After reading through lots GitHub issues and other blog posts, I finally figured out the correct configuration of GoAccess to be able to run it in a docker container and serve a real time report. Configuration can be done via command line arguments, or via a goaccess.conf file. In my particular setup, I opted for a combination of the two. Within the docker-compose file where I setup the container, I pass in two arguments namely --no-global-config and --config-file=/goaccess/data/goaccess.conf to override the container's default --help command, and to tell it where to find my configuration file. Secondly, my configuration file is mounted via a docker volume, and looks like this:

1: 
2: 
3: 
4: 
5: 
6: 
7: 
8: 
log-format COMBINED
log-file /logs/access.log
output /goaccess/report/index.html
anonymize-ip true
real-time-html true
ws-url wss://www.example.com:443/ws
origin https://www.example.com
geoip-database /goaccess/geoIp/GeoLite2-City.mmdb

The two most important values in this configuration file are the real-time-html and the ws-url values. It was the combination of these two values that finally started GoAccess as a running service in docker that continuously monitored the access.log file for additions. Unfortunately, it only updates a single HTML file and makes no attempt to serve it over an HTTP connection. So you will need another web server to actually serve this HTML report. Nginx is perfect for this use case, as it's also one of the most popular reverse proxies, and can serve static assets as well. The awkward part for my setup, is that I'm using Traefik as my reverse proxy, and it can't serve static assets by design. Another issue I ran into, was that according to the documentation of Traefik, access logs are written in the Common Log Format which GoAccess understands. However when I first parsed the access logs with the GoAccess log-format set to COMMON, various graphs didn't properly parse. Turns out that GoAccess actually want the Apache COMBINED log format, which in this particular case is the same as the Traefik logs. Lastly, I wanted to get Geo Location working. This requires a free GeoIP database from MaxMind in the .mmdb format. Fortunately, the GoAccess docker image is already built with support for parsing this database, and you simply need to supply your own database file. After that, it was simply a matter of configuring Nginx to passthrough the websocket url, and have Traefik point a certain route to this Nginx container.

Nginx Setup

The Nginx setup is nothing special, and should be simple to understand for anyone that has ever configured Nginx before:

 1: 
 2: 
 3: 
 4: 
 5: 
 6: 
 7: 
 8: 
 9: 
10: 
11: 
12: 
13: 
14: 
15: 
16: 
server {
    listen 80;

    location / {
        root /data/www/goaccess;
    }

    location /ws {
        proxy_pass http://GOACCESS_IP_ADDRESS:7890/ws;
        proxy_set_header Upgrade $http_upgrade;
        proxy_set_header Connection "upgrade";
        proxy_set_header Connection "keep-alive";
        proxy_pass_request_headers on;
        proxy_http_version 1.1;
    }
}

The root location referse to where the HTML file is located, which in my case shared via a docker volume mount.
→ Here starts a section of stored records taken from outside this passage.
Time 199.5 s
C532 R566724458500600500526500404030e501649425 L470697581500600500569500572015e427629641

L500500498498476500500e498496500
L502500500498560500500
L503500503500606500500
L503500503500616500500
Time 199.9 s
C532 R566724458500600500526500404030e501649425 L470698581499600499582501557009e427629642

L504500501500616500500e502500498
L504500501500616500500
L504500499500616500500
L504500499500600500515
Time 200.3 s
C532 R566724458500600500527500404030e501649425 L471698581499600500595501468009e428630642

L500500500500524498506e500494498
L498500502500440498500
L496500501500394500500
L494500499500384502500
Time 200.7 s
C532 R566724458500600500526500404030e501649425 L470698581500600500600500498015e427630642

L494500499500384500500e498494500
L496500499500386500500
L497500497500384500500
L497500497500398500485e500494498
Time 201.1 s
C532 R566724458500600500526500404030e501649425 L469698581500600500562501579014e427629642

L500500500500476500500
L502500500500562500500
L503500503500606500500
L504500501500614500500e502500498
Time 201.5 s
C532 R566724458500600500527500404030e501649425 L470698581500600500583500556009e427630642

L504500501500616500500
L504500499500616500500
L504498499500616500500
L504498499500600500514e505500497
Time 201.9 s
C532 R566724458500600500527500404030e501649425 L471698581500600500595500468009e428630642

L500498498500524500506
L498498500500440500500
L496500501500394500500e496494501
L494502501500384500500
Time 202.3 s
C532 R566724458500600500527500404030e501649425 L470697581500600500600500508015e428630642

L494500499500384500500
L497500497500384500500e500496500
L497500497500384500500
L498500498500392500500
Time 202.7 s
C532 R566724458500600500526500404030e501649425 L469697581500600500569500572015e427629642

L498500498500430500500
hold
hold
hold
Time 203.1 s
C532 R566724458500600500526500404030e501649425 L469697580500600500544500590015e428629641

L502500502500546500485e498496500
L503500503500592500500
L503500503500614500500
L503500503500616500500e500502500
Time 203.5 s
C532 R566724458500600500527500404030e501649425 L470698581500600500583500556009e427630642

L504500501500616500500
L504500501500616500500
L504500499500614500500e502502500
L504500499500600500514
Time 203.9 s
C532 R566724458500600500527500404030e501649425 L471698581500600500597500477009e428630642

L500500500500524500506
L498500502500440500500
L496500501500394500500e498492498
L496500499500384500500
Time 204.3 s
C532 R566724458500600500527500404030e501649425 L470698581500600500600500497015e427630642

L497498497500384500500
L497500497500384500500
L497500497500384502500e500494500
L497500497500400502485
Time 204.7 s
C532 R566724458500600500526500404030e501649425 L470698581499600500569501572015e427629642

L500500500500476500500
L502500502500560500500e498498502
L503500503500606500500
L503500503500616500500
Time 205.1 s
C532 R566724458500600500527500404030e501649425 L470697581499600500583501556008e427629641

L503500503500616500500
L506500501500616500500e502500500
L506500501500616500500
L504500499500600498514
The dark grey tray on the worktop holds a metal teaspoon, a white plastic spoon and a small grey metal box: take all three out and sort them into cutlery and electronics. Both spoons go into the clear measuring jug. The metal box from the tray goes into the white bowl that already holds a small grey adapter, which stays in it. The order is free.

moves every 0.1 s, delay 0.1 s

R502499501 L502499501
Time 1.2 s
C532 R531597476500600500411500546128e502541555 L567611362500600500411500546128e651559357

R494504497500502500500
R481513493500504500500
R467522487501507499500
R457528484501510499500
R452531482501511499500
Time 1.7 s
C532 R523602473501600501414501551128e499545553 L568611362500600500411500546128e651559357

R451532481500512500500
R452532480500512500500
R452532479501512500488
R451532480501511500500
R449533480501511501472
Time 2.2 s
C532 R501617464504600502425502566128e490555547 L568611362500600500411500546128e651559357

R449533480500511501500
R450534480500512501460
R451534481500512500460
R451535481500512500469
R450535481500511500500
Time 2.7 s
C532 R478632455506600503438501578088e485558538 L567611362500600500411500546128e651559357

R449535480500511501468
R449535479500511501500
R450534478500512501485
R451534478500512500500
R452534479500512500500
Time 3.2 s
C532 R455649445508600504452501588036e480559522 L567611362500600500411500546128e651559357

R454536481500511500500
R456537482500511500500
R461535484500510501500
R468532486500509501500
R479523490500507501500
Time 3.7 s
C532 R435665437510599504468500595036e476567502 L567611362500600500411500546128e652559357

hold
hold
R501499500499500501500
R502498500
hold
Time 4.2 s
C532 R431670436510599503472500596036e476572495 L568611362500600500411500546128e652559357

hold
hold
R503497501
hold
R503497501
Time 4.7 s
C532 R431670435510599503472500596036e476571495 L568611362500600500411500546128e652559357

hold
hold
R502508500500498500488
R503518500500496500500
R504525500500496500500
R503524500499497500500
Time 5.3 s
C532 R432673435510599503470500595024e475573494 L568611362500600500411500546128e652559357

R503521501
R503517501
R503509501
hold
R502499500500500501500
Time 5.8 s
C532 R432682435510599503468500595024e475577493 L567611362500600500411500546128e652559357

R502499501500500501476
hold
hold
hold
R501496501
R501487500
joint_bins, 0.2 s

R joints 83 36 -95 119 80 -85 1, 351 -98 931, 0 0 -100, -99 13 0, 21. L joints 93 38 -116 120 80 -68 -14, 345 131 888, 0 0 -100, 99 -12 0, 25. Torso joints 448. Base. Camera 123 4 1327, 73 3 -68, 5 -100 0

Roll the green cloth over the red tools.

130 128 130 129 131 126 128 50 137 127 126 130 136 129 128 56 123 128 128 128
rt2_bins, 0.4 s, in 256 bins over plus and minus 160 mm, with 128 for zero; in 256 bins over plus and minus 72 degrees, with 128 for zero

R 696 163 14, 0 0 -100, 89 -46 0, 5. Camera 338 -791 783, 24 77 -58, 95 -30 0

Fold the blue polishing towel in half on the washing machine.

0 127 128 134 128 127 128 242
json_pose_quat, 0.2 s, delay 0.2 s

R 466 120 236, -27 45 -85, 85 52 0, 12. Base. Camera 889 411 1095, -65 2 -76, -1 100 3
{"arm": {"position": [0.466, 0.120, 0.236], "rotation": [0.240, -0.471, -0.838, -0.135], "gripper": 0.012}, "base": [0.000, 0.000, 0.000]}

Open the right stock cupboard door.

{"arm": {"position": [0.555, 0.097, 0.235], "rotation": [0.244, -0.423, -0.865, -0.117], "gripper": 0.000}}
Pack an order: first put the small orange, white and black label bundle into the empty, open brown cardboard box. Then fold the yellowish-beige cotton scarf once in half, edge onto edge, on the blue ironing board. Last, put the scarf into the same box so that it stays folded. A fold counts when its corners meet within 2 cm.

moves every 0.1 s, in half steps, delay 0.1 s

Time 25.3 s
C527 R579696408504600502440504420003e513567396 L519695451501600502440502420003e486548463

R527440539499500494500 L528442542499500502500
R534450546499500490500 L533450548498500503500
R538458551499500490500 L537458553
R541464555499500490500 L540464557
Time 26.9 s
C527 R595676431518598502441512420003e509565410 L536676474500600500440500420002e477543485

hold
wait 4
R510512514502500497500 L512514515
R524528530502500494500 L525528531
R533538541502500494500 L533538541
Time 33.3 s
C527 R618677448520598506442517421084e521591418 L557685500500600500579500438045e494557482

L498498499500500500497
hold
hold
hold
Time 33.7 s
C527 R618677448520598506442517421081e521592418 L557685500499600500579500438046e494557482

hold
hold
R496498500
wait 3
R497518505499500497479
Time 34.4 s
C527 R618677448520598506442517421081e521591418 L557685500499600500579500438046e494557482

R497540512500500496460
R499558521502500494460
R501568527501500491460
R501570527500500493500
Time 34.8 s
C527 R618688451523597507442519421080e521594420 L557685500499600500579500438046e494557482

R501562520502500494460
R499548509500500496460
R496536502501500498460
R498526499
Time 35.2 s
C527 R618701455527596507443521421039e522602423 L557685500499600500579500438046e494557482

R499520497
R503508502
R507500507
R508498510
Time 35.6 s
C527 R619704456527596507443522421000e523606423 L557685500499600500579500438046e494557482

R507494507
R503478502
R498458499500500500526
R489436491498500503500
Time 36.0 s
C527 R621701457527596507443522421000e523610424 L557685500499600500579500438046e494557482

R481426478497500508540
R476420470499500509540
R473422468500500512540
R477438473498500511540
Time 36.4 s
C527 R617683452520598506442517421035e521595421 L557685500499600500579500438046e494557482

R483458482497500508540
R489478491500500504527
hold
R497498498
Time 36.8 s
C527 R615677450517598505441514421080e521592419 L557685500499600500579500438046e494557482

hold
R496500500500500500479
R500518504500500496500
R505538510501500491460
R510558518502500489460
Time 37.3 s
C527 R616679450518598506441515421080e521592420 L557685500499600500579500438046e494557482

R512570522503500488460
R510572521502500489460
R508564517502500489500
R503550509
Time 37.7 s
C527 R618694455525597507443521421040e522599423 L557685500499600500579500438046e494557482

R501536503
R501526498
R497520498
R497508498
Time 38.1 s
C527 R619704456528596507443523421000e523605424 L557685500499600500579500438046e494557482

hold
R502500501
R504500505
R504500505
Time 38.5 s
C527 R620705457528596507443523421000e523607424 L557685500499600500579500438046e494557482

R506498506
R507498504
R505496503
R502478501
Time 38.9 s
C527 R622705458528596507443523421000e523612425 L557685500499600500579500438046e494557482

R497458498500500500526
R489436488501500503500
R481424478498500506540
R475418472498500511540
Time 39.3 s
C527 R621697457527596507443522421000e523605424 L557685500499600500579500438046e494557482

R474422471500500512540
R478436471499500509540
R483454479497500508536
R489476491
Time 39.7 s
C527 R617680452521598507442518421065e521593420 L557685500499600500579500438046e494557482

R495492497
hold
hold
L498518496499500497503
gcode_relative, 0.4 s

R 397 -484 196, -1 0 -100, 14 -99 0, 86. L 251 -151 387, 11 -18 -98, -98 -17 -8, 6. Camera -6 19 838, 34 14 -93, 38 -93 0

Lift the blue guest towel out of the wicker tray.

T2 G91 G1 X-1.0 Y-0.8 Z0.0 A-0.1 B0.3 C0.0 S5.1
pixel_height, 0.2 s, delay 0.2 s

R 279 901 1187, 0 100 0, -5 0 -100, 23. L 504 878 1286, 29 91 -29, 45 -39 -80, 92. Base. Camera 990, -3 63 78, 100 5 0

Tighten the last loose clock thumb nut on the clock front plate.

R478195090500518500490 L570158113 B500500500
And the /ws route is the passthrough to the GoAccess web socket server which delivers live updates to the website. You might notice that there is no configuration for SSL certificates here. That's because my Traefik container is acting as the public facing reverse proxy, and the TLS termination happens there.

A better idea in general might be to create a new docker image which contains both GoAccess as well as a correctly configured Nginx, and it seems several people have already tried this. I haven't yet experimented with these containers, but most likely will try to get one of those working as at this point this double container business seems really annoying and inefficient.